Salmonella in the lairage of pig slaughterhouses.

Autor: Swanenburg M; Department of the Science of Food of Animal Origin, Faculty of Veterinary Medicine, Utrecht University, The Netherlands. M.Swanenburg@id.wag-ur.nl, Urlings HA, Keuzenkamp DA, Snijders JM
Jazyk: angličtina
Zdroj: Journal of food protection [J Food Prot] 2001 Jan; Vol. 64 (1), pp. 12-6.

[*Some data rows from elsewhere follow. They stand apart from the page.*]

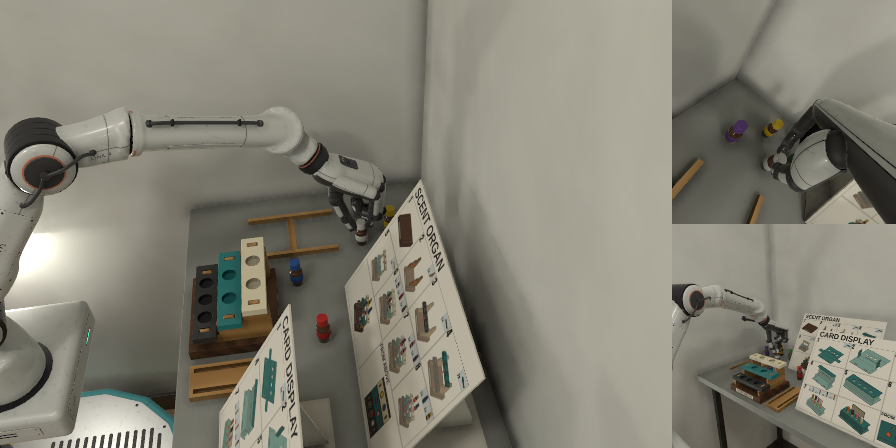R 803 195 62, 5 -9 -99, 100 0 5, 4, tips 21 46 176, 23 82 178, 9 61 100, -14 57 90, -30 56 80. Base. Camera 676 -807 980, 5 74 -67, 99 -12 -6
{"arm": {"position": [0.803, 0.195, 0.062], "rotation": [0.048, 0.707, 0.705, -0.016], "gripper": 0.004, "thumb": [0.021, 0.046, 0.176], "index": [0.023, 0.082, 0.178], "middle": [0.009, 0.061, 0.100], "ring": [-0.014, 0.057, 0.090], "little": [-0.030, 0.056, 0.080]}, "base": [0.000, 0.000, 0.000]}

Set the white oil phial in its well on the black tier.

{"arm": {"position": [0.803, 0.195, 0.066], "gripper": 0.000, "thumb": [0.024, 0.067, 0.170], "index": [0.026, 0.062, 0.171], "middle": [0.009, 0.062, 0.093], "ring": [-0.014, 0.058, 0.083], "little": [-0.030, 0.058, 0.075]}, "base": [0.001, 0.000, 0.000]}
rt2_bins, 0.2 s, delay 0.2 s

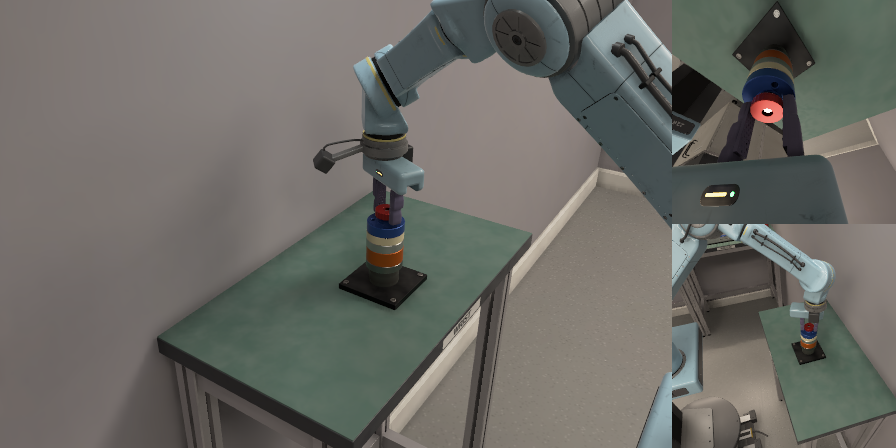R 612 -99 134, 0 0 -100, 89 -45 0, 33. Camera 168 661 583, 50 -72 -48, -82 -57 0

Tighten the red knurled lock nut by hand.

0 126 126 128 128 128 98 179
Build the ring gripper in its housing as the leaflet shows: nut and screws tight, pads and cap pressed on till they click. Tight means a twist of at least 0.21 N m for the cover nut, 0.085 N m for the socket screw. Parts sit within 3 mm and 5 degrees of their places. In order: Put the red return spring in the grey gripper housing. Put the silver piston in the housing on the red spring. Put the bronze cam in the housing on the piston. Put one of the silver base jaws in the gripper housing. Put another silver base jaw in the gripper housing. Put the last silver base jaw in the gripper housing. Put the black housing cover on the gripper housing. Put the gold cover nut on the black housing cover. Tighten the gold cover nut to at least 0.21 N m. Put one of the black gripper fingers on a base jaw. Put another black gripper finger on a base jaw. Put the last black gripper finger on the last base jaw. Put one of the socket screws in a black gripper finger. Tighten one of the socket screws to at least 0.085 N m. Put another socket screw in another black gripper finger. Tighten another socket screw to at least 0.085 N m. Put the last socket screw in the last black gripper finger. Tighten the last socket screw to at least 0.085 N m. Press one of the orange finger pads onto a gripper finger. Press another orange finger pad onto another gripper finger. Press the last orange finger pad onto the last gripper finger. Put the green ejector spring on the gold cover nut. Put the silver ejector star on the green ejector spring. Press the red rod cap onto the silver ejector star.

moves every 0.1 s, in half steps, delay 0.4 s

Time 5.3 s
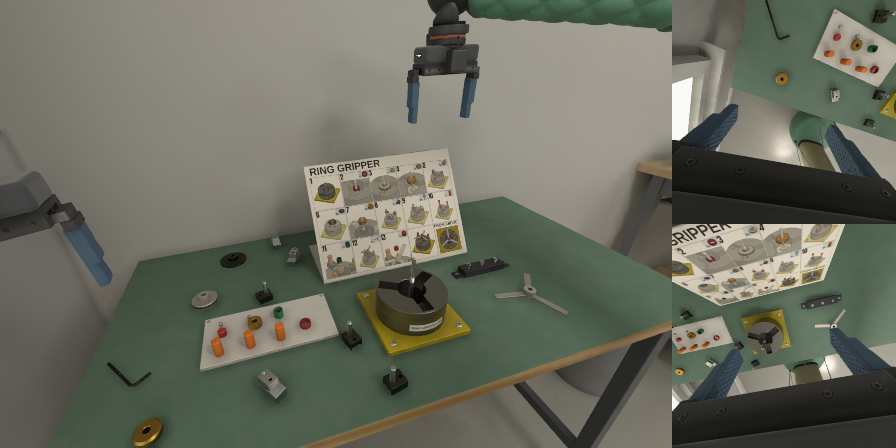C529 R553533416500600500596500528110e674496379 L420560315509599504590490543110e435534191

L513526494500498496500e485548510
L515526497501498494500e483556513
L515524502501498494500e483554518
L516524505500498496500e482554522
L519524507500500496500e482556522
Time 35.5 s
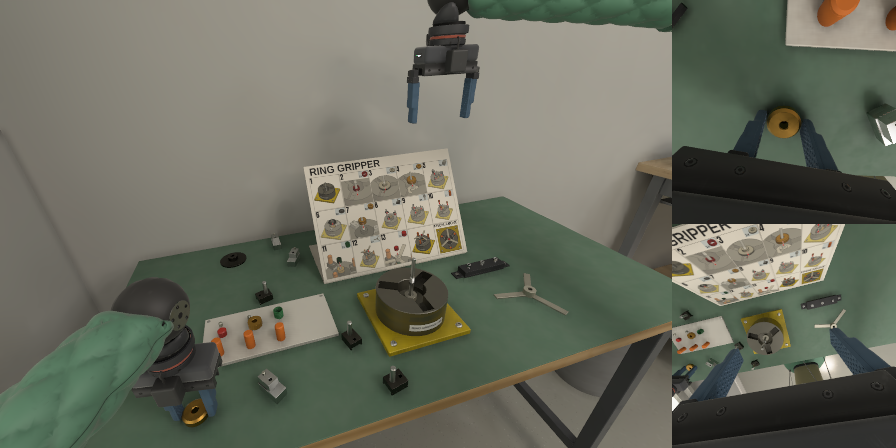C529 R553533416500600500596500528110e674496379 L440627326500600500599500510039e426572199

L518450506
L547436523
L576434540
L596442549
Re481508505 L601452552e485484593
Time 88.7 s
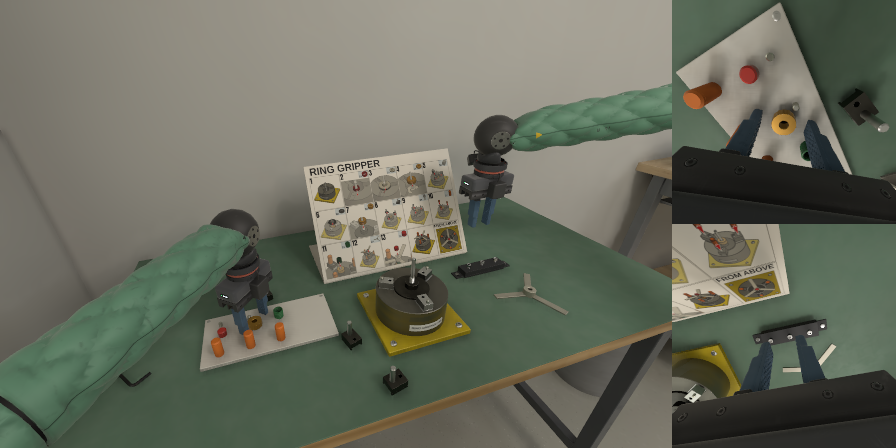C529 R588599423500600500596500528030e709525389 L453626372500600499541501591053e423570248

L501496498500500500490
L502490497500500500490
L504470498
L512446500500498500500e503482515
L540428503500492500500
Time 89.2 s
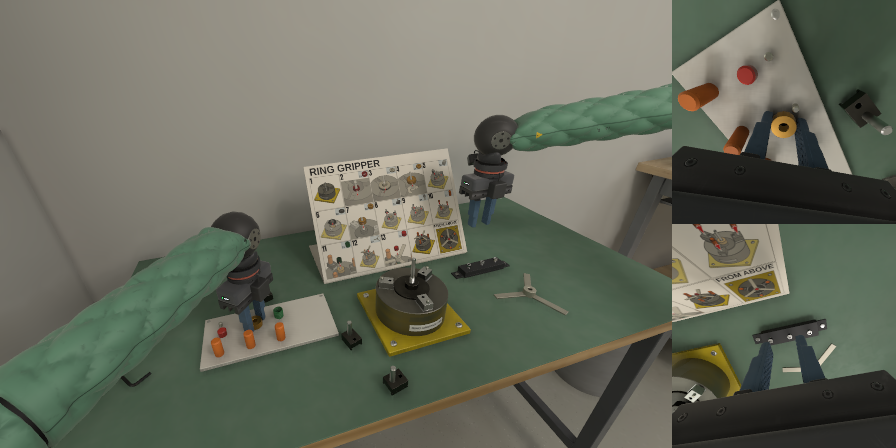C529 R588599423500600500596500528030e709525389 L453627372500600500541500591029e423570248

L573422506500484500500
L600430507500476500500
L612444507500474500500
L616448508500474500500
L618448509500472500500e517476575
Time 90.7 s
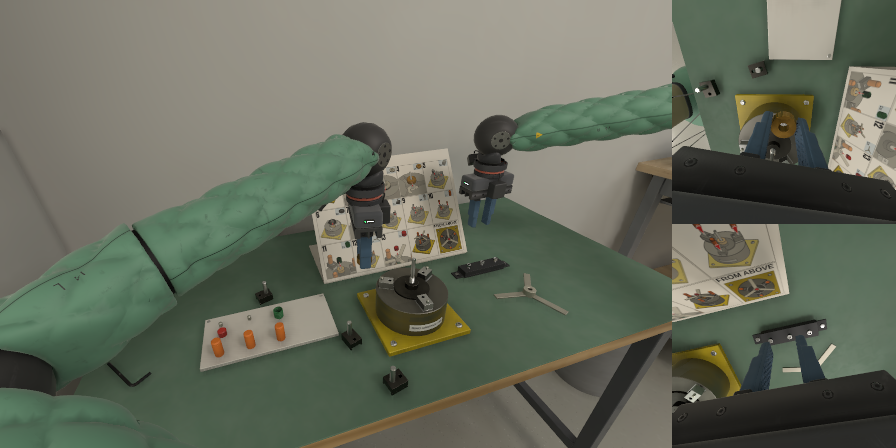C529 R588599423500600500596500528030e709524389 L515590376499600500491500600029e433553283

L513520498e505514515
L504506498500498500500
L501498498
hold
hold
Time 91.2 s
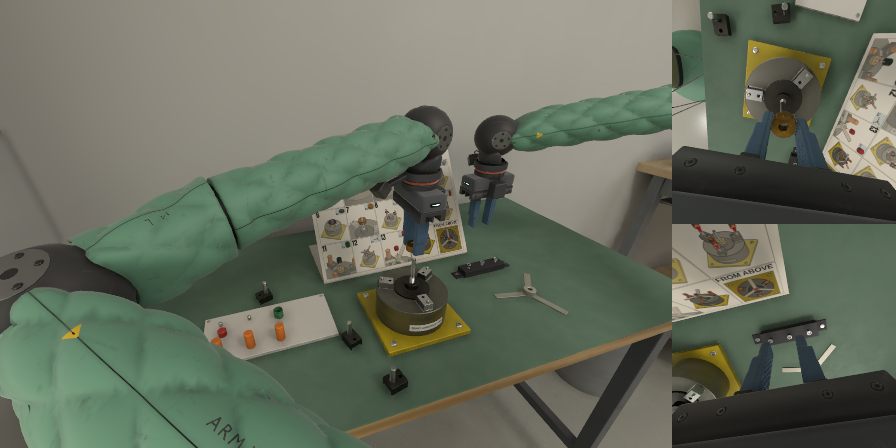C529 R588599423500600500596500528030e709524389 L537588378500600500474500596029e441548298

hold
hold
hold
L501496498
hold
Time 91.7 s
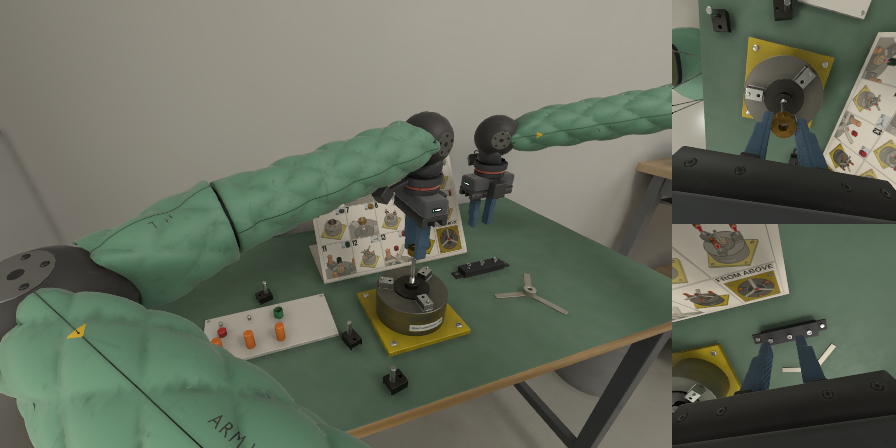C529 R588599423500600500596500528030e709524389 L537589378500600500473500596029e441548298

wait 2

DOI: 10.4315/0362-028x-64.1.12
Abstrakt: The purpose of this study was to determine if lairages of pig slaughterhouses can act as a source of contamination of slaughtered pigs with Salmonella. The prevalence and variety of serotypes of Salmonella in the lairages of two pig slaughterhouses were determined, and the efficacy of the usual cleaning and disinfection on the presence of Salmonella was estimated. Lairages of two pig slaughterhouses were sampled three times when pigs were present. Furthermore, these lairages were sampled after the usual cleaning and disinfection, whereas the lairage of one slaughterhouse was sampled an additional time after improved cleaning and disinfection. Samples were collected by swabbing floor and wall surfaces and collecting the residing fluids on the floor throughout the lairage. Salmonella was isolated in 70 to 90% of the samples when pigs were present. The usual cleaning and disinfection reduced the level of contamination with Salmonella to 25% positive samples, whereas improved cleaning and disinfection reduced this level to 10% positive samples. It is concluded that the waiting period in the lairage of at least 2 h contains a substantial risk for slaughter pigs to become infected with Salmonella, especially for pigs originating from Salmonella-free herds. The usual cleaning and disinfection of the lairage were not sufficient to eliminate this risk, whereas an improved procedure for cleaning and disinfection still was unsatisfactory.